Формальности по приемке судна несложны, и скоро нам разрешили выйти в город. Полицейский офицер проверил у трапа наши «мореходки», и вот витязяне впервые встали на чужую землю.
Пройдя неогороженную территорию порта, мы оказались на тенистых рабаульских улицах. В книге Кэролайн Майтингер «Охота за головами на Соломоновых островах» рассказывается о посещении автором Рабаула[14]. Но ее Рабаул совсем не похож на Рабаул наших дней. С тех пор прошло приблизительно двадцать лет. За это время два больших землетрясения и военные действия во время второй мировой войны полностью разрушили прежний город.
Пожалуй, Рабаул нельзя назвать городом в обычном понятии. Мы сошлись на том, что Рабаул больше всего похож на селение где-нибудь в Абхазии. В самом деле, одноэтажные деревянные домики с верандами, яркая сочная растительность, среди которой выделяются раскидистые магнолии, покрытые крупными белыми цветами, совсем такие, как на Черноморском побережье.
Посредине улицы асфальт, а по обе стороны от него полосы травы с протоптанными тропками. Совсем далеко от дороги и друг от друга — коттеджи. Эти легкие постройки типа бунгало распространились из Индии по всем тропическим странам. Стены таких домиков почти целиком состоят из стеклянных жалюзи… А зачем за каждым домиком внушительных размеров цистерна? Это мы узнаем несколько позже.
Вот та улица, очевидно, главная. На ней больше автомобилей, самых ярких, необычных расцветок. Здесь магазины, они тоже одноэтажные, с широко распахнутыми дверями. Проходим агентство воздушного флота, а за ним кино — большое здание барачного типа. Судя по афишам, здесь фильмы идут только два раза в неделю.
На улицах людей немного, особенно мало европейцев. Позже мы узнали, что объясняется это совсем не преобладанием в городе местного населения, которое живет в основном по окраинам.

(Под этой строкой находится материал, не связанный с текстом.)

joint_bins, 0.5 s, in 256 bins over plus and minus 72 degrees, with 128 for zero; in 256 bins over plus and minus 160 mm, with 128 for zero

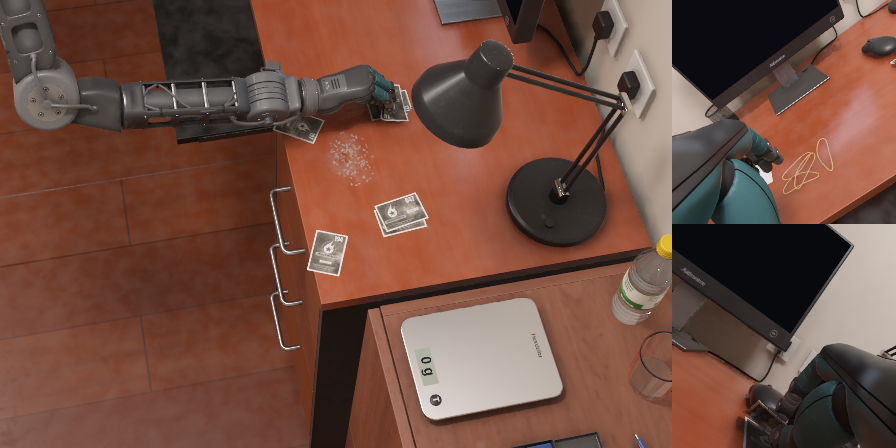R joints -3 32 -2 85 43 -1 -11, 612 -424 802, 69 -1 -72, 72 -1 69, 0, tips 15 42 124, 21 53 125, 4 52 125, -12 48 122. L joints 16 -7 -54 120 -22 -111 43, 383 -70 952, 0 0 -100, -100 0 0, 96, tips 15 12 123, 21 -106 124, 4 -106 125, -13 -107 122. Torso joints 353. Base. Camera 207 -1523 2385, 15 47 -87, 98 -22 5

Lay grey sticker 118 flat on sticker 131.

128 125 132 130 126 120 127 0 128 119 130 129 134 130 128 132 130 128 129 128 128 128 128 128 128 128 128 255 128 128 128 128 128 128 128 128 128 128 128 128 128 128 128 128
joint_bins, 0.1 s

Просто Рабаул, как писала и Кэролайн Майтингер, стоит, кажется, на первом месте в мире по количеству автомобилей на душу, причем в расчет, разумеется, принимают только «белые души». По этой же причине отсутствуют тротуары. Все — для «белых» владельцев автомобилей, для пешеходов — ничего.
Мы прошли не один километр по длинным рабаульским улицам, прежде чем вышли на окраину, где характер построек резко изменился. Небольшие фанерные лачуги стояли близко друг к другу. Между ними не было ни декоративных кустов, ни клумб, а виднелась только фиолетовая листва бататов. Аборигены — мужчины с повязками на бедрах, женщины в поношенных свободных платьях, ребятишки, большей частью совсем голые — с интересом смотрели на нас. С интересом, но и с опаской. Слухи разносятся быстро. Они уже знали, что это идут люди с белого красивого корабля, но зачем?..
На острове Новая Британия преобладают папуасы, вывезенные из Новой Гвинеи, и меланезийцы.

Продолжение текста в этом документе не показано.